Da allora in poi il C. ebbe in Pisa notevoli interessi, usandola come centro dei suoi traffici e ricoprendovi occasionalmente delle cariche. Nel 1409 fu sospettato di non esser stato estraneo alla fuga a Pisa dei cardinali dissidenti, e fu tra gli ambasciatori fiorentini inviati dal pontefice Alessandro V per congratularsi della sua elezione da parte del concilio. Nel 1411 fu camerlengo di Pisa e nel 1412 tra i dieci ufficiali incaricati di sorvegliare l'amministrazione della città. Negli ultimi anni fu nominato console catalano a Pisa, il che è un ulteriore indizio di una sua frequente presenza nella città.
Il ruolo svolto dal C. nell'annessione di Pisa molto contribuì al suo prestigio in Firenze, ed egli continuò ad essere impiegato costantemente negli affari della Repubblica. Nel 1407 e nel 1408 il C. fu inviato come ambasciatore a Lucca e cercò di negoziare l'acquisto di Sarzana con Gabriele Maria Visconti; nel 1410 accompagnò Giovanni XXIII che attraversava il territorio fiorentino per recarsi a Roma e fu ancora una volta capitano di Pistoia.
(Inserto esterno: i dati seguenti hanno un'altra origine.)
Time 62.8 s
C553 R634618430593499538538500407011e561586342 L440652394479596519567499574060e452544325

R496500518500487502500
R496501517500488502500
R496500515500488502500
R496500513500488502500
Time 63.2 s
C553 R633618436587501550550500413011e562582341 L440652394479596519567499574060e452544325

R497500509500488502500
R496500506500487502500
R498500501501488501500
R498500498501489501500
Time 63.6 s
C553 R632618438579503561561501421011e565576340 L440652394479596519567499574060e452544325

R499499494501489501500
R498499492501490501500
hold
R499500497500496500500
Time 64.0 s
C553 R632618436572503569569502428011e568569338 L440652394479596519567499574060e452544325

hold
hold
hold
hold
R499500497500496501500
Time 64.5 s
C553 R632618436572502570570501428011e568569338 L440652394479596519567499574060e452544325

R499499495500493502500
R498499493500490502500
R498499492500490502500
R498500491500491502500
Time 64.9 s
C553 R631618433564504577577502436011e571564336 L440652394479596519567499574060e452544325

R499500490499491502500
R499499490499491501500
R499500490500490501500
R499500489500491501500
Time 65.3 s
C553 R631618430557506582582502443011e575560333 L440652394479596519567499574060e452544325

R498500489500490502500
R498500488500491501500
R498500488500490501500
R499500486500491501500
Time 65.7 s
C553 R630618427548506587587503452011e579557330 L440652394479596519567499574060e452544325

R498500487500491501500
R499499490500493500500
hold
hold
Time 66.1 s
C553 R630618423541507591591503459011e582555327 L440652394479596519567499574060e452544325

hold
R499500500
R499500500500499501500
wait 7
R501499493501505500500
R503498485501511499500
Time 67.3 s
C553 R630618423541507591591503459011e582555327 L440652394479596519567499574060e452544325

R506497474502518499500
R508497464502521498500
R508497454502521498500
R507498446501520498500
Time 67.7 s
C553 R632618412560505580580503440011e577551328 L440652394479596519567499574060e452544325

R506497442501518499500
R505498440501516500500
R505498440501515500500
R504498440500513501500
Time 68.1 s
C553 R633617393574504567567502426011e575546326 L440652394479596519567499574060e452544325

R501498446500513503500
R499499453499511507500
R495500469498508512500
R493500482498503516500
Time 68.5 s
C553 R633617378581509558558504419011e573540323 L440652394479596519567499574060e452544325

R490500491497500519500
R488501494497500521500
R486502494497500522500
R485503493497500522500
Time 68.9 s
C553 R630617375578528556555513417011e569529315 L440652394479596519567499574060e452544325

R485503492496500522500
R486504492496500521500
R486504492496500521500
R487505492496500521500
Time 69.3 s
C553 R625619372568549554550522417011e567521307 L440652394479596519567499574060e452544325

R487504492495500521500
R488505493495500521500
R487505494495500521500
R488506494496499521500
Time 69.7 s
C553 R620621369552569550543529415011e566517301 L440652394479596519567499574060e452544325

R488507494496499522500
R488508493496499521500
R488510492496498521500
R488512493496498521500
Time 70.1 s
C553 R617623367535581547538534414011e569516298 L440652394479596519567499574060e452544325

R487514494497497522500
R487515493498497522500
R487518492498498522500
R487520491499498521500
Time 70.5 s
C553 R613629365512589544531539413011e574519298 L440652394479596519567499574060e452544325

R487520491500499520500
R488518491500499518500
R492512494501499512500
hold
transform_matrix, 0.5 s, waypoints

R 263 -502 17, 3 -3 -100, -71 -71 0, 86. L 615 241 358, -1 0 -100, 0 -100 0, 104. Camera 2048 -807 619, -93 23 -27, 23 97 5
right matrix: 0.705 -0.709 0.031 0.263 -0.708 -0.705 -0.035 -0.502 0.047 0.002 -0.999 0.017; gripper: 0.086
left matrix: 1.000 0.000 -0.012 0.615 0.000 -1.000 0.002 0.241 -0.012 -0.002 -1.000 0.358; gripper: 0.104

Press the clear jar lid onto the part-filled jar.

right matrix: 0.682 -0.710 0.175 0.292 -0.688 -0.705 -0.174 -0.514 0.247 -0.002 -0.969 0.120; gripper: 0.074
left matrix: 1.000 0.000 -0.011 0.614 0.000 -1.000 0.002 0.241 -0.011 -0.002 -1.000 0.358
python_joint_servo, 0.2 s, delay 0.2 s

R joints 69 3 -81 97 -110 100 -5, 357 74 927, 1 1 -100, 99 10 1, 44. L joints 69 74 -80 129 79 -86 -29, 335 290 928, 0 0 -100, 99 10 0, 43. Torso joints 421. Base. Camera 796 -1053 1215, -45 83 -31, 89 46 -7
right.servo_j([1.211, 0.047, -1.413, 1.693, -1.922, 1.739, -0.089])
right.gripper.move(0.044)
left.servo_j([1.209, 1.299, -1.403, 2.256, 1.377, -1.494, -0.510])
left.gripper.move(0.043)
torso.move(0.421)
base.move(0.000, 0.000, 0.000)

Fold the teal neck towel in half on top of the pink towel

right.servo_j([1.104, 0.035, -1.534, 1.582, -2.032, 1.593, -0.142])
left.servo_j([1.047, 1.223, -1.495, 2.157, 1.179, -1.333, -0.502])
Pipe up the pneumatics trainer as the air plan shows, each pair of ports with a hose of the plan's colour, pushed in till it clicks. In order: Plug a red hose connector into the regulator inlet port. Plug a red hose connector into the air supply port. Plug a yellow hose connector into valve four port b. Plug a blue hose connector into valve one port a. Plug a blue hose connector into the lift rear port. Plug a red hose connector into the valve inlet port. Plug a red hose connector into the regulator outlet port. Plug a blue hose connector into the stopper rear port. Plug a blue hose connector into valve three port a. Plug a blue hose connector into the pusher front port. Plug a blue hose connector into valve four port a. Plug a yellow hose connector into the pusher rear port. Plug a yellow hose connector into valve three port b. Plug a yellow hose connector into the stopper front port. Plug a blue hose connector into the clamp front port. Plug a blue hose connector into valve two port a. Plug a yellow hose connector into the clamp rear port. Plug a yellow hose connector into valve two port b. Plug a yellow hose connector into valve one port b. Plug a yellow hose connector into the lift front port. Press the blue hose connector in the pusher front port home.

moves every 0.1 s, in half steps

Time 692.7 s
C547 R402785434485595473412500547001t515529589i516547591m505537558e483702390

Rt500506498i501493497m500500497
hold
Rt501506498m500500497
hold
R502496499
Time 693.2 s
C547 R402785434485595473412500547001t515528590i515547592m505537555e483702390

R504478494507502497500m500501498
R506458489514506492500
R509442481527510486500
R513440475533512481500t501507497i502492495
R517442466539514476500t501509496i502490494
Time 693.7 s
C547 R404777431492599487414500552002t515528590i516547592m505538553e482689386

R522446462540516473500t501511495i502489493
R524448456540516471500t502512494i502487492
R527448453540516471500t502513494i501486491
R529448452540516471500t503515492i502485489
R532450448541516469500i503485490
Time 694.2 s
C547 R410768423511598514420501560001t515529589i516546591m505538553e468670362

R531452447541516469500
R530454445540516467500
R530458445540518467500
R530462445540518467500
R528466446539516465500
Nel 1413 fu inviato come ambasciatore a Venezia per persuadere i Veneziani a concludere la pace con l'Ungheria.
In questi anni il maggiore pericolo per Firenze era rappresentato dalle ambizioni di Ladislao di Napoli e in seguito all'occupazione di Roma da parte di questo, avvenuta appunto nel 1413, il pericolo sembrò esser giunto al culmine. Quando il re si mosse verso nord per minacciare Firenze, tra i Fiorentini si verificò una netta divisione sulla politica da seguire. Maso degli Albizzi e Agnolo Pandolfini sostenevano che Firenze non poteva sostenere una guerra prolungata e il Pandolfini concordò unn tregua di sei anni col re di Napoli. Ma a questa politica si opponevano violentemente il C. e Niccolò da Uzzano, che accusarono di tradimento i partigiani della pace e chiesero che il Pandolfini venisse processato. Il C. fu particolarmente deciso nelle consulte di maggio e di giugno del 1414, quando dichiarò che sarebbe stato meglio vivere sotto il governo dei Ciompi che sotto la tirannide di Ladislao. Perciò il C. fu accusato da Sandro da Quarata di voler fomentare la guerra civile; ma la Signoria lo assolse dall'accusa e fece giustiziare Sandro per calunnie e sedizione. Senza dubbio Maso degli Albizzi e la sua fazione si salvarono dagli effetti potenzialmente rovinosi della loro politica grazie all'improvvisa morte di Ladislao, avvenuta quell'anno stesso. La politica sostenuta dal C., che voleva Firenze forte per difendersi a qualunque costo contro la stretta degli Stati confinanti era realistica, ed egli lo riasserirà anche pochi anni dopo, quando la minaccia verrà dal nord, dalla politica viscontea.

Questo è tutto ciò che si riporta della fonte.